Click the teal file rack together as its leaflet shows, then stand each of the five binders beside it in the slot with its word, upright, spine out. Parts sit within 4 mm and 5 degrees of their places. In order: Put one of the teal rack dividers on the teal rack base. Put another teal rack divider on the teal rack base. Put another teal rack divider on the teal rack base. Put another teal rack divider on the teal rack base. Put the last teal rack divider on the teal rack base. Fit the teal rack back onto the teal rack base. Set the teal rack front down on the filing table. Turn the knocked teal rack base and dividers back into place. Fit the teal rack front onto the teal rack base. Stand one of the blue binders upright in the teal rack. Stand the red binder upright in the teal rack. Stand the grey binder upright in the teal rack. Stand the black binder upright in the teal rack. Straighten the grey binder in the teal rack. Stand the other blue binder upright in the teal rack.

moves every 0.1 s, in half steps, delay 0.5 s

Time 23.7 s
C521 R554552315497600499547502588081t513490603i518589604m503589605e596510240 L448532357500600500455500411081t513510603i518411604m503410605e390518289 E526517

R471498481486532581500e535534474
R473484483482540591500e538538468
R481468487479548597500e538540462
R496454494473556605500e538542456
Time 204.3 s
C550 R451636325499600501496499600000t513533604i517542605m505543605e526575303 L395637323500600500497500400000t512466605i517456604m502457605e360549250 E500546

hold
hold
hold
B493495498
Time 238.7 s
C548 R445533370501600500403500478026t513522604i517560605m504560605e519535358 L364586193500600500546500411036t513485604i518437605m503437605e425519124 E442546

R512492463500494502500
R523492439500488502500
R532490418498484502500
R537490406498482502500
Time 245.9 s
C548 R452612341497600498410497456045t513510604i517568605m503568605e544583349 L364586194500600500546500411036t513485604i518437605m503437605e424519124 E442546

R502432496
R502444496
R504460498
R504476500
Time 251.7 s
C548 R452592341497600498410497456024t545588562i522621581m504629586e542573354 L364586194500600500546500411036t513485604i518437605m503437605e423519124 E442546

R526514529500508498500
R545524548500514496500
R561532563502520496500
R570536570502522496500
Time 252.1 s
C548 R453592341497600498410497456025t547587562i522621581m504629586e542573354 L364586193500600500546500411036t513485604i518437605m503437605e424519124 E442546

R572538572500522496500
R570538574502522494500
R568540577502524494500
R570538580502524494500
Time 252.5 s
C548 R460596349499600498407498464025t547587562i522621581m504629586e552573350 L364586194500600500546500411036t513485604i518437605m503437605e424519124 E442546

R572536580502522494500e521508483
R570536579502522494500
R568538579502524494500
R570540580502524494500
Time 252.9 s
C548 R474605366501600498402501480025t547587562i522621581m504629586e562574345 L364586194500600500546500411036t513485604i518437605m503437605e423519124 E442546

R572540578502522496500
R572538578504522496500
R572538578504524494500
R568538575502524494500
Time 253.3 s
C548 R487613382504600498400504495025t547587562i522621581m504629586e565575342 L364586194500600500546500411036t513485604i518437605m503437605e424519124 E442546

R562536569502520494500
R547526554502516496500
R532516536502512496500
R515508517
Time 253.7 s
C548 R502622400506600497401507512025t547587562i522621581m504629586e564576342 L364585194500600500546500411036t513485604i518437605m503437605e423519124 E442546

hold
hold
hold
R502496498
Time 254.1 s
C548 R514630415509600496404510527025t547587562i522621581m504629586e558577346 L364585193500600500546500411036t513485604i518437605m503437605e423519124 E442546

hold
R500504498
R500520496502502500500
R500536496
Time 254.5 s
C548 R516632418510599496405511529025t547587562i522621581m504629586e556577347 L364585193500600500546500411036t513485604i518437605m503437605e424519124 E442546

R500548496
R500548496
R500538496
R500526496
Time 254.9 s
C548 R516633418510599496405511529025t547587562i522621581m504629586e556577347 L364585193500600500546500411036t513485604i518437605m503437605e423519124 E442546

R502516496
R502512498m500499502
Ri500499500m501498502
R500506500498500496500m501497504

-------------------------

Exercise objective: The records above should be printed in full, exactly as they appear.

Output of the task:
Click the teal file rack together as its leaflet shows, then stand each of the five binders beside it in the slot with its word, upright, spine out. Parts sit within 4 mm and 5 degrees of their places. In order: Put one of the teal rack dividers on the teal rack base. Put another teal rack divider on the teal rack base. Put another teal rack divider on the teal rack base. Put another teal rack divider on the teal rack base. Put the last teal rack divider on the teal rack base. Fit the teal rack back onto the teal rack base. Set the teal rack front down on the filing table. Turn the knocked teal rack base and dividers back into place. Fit the teal rack front onto the teal rack base. Stand one of the blue binders upright in the teal rack. Stand the red binder upright in the teal rack. Stand the grey binder upright in the teal rack. Stand the black binder upright in the teal rack. Straighten the grey binder in the teal rack. Stand the other blue binder upright in the teal rack.

moves every 0.1 s, in half steps, delay 0.5 s

Time 23.7 s
C521 R554552315497600499547502588081t513490603i518589604m503589605e596510240 L448532357500600500455500411081t513510603i518411604m503410605e390518289 E526517

R471498481486532581500e535534474
R473484483482540591500e538538468
R481468487479548597500e538540462
R496454494473556605500e538542456
Time 204.3 s
C550 R451636325499600501496499600000t513533604i517542605m505543605e526575303 L395637323500600500497500400000t512466605i517456604m502457605e360549250 E500546

hold
hold
hold
B493495498
Time 238.7 s
C548 R445533370501600500403500478026t513522604i517560605m504560605e519535358 L364586193500600500546500411036t513485604i518437605m503437605e425519124 E442546

R512492463500494502500
R523492439500488502500
R532490418498484502500
R537490406498482502500
Time 245.9 s
C548 R452612341497600498410497456045t513510604i517568605m503568605e544583349 L364586194500600500546500411036t513485604i518437605m503437605e424519124 E442546

R502432496
R502444496
R504460498
R504476500
Time 251.7 s
C548 R452592341497600498410497456024t545588562i522621581m504629586e542573354 L364586194500600500546500411036t513485604i518437605m503437605e423519124 E442546

R526514529500508498500
R545524548500514496500
R561532563502520496500
R570536570502522496500
Time 252.1 s
C548 R453592341497600498410497456025t547587562i522621581m504629586e542573354 L364586193500600500546500411036t513485604i518437605m503437605e424519124 E442546

R572538572500522496500
R570538574502522494500
R568540577502524494500
R570538580502524494500
Time 252.5 s
C548 R460596349499600498407498464025t547587562i522621581m504629586e552573350 L364586194500600500546500411036t513485604i518437605m503437605e424519124 E442546

R572536580502522494500e521508483
R570536579502522494500
R568538579502524494500
R570540580502524494500
Time 252.9 s
C548 R474605366501600498402501480025t547587562i522621581m504629586e562574345 L364586194500600500546500411036t513485604i518437605m503437605e423519124 E442546

R572540578502522496500
R572538578504522496500
R572538578504524494500
R568538575502524494500
Time 253.3 s
C548 R487613382504600498400504495025t547587562i522621581m504629586e565575342 L364586194500600500546500411036t513485604i518437605m503437605e424519124 E442546

R562536569502520494500
R547526554502516496500
R532516536502512496500
R515508517
Time 253.7 s
C548 R502622400506600497401507512025t547587562i522621581m504629586e564576342 L364585194500600500546500411036t513485604i518437605m503437605e423519124 E442546

hold
hold
hold
R502496498
Time 254.1 s
C548 R514630415509600496404510527025t547587562i522621581m504629586e558577346 L364585193500600500546500411036t513485604i518437605m503437605e423519124 E442546

hold
R500504498
R500520496502502500500
R500536496
Time 254.5 s
C548 R516632418510599496405511529025t547587562i522621581m504629586e556577347 L364585193500600500546500411036t513485604i518437605m503437605e424519124 E442546

R500548496
R500548496
R500538496
R500526496
Time 254.9 s
C548 R516633418510599496405511529025t547587562i522621581m504629586e556577347 L364585193500600500546500411036t513485604i518437605m503437605e423519124 E442546

R502516496
R502512498m500499502
Ri500499500m501498502
R500506500498500496500m501497504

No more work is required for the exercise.